Бородач пожал плечами. В дрожащем свете костра Бородач казался старым и очень сильно уставшим. Я не видел его глаз, но видел руки, которые тот держал над костром. Девять пальцев Бородача дрожали.

— Нечего рассказывать, — сказал Бородач, повернул руки ладонями вверх, довольно крякнул, поежился, — девочка помнит совсем немного, а то, что помнит, похоже на разобранную мозаику.

— И чего же она к тебе так привязалась?

— Я похож на ее отца, — хмыкнул Бородач.

Инель сидела по правую сторону от него, закутавшись в шубку, из которой торчала лишь голова на тонкой худой шее. Большие светлые глаза бегали по сторонам. Пыталась успеть прочитать все по губам.

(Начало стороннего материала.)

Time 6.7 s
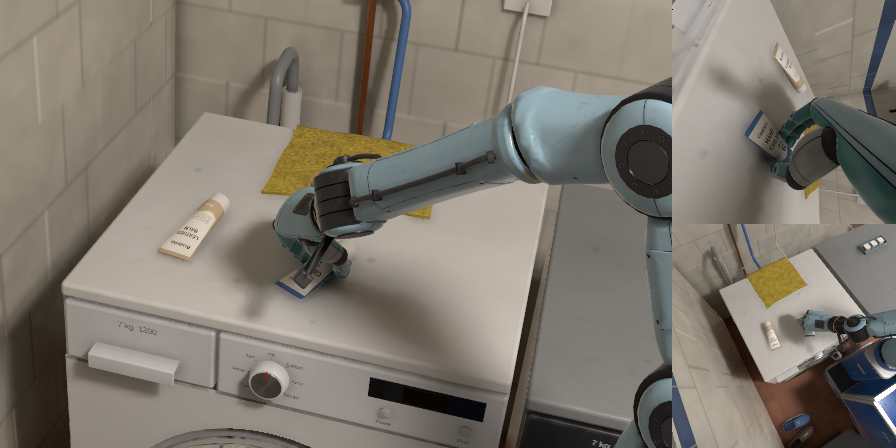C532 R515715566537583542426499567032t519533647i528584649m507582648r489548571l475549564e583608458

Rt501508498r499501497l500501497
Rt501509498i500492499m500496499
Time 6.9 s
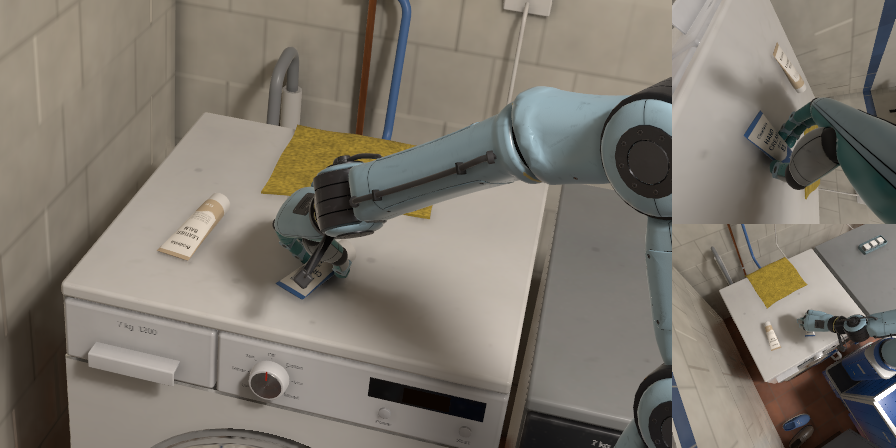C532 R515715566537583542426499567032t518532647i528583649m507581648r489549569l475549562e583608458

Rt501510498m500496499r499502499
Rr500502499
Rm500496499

— Отца она помнит… а еще кого-нибудь?

— Это допрос? — добродушно отозвался Бородач, — тогда отвечу, мой господин. Инель пишет, что у нее есть родители, только в другом мире, она не помнит в каком. Еще она помнит о брате, но ничего о нем не рассказывает. Кажется, брат ее тоже Странствующий. Я так думаю, он затащил ее в другие миры, да там и оставил.